Читаем Фонвизин полностью

Точно так же имя Леонада — главного врага добродетельного Каллисфена, «имевшего бесчеловечие немилосердно мучить сего почтенного старца», свирепого и безмерно почитаемого презренным Скотазом — без сомнения, происходит от названия хищного зверя. Звероподобными существами выглядят и ближайшие советники Александра Македонского, например некий Аргион, «вельможа пренизкой души и презнатной породы, имевший зверское сердце и скотский разум». В отличие от этих получеловеков, Леонад представлен мужем разумным и даже обладающим острым разумом, однако, как утверждал Стародум, «прямую цену уму дает благонравие», которого Леонад не имеет и без которого оказывается настоящим «чудовищем».

Кажется, история, рассказанная в «Каллисфене», призвана стать иллюстрацией многочисленных рассуждений Стародума, посвященных обязанностям истинного государя и правилам поведения благородного вельможи: чтобы следовать путем добродетели и никогда с нее не сходить, государь должен иметь великую душу, — объясняет почтенный резонер своему ученику Правдину; «толпа скаредных льстецов» пытается сделать его игрушкой в своих руках и с помощью покорного ее воле правителя достигать гнусные цели. «Льстец — есть тварь, которая не только о других, ниже о себе хорошего мнения не имеет. Все его стремление к тому, чтоб сперва ослепить ум у человека, а потом делать из него, что ему надобно», — поучает он своего ученика. «Я хотел бы, например, — переключается Стародум на „особ высшего состояния“, — чтоб при воспитании сына знатного господина наставник его всякий раз разогнул ему историю и указал ему в ней два места: в одном, как великие люди способствовали благу своего отечества; в другом, как вельможа недостойный, употребивший во зло свою доверенность и силу, с высоты пышной своей знатности низвергся в бездну презрения и поношения». Рассказ о бедном Каллисфене представляет собой одну из таких нравоучительных историй, служащих, как это принято у Фонвизина, целям воспитания справедливого монарха и разумных подданных.

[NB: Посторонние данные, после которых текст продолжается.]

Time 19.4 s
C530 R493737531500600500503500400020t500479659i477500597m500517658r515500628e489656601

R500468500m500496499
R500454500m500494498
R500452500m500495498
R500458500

К тому моменту, когда обоз «дотащился» до места назначения и Каллисфен вновь встречается с Александром Великим, «яд лести проник в душу» юного завоевателя и уже «отравил добрые его склонности». Теперь к порочным царским любимцам присоединяются «жрецы» храма Юпитера, «подлой лестью» они окончательно «помрачили рассудок государя», тот объявляет себя богом и начинает «проповедовать странные басни о своем происхождении». Окружающие Александра воины и придворные (в отличие от нарисованной Стародумом счастливой эпохи Петра Великого, когда все «придворные были воины», во время Александра преобладали полководцы, «которые гораздо лучше знали хитрости придворные, а не военные») охотно поддерживают царя в его заблуждении и почитают его как небожителя. Лишь пылкий Каллисфен исполняет свой долг философа, без колебаний обрушивается на смущенного, краснеющего и запинающегося Александра и вопреки новым придворным правилам «уклоняется от приношения жертвы ученику друга своего Аристотеля». Мудрый Каллисфен понимает, что призвавший его «сильный монарх» уже не «сохраняет добродетель», и, рискуя вызвать гнев переменившегося правителя, готовится «употребить против него всю строгость, каковою философия на исправление смертных ополчается».

В последнем акте представленной Фонвизиным исторической драмы Каллисфен «страдает за истину», называет «спившегося с кругу» «земного бога» недостойным имени человека чудовищем и в ожидании мучительной смерти на плахе умирает в темнице. Премудрый Аристотель, судя по всему, своему венценосному ученику Александру в полной мере не доверяет, на вопрос отправленного на смерть Каллисфена, «может ли истина свободно изъясняться» «при дворе царя, коего самовластие ничем не ограничено», отвечает вопросом «неужели гонения страшишься?» и не оспаривает его благородного намерения «вкусить смерть за истину». К произошедшему с Каллисфеном он относится философски и, нисколько не сокрушаясь о гибели погубленного им друга, сопровождает его предсмертное письмо характерной «отметкой»: «При государе, которого склонности не вовсе развращены, вот что честный человек в два дня сделать может». Эту точку зрения Фонвизин разделяет в полной мере и, по всей вероятности, сам мечтает о роли защитника истины, философа, подобного Каллисфену, бичующего порок и прославляющего добродетель.

Примечательно, что свои гневные эскапады собеседник Александра Великого произносит тем же тоном, что и его «творец» Фонвизин в пропанинском «Рассуждении о непременных государственных законах»: оба выражаются прямо, резко и эмоционально. Другое дело, что, в отличие от Каллисфена, Фонвизину роль царского советника при дворе не предлагали никогда, и «сатиры смелому властелину» приходится довольствоваться шутливо-почтительной полемикой с российской Минервой в ее журнале «Собеседник любителей российского слова».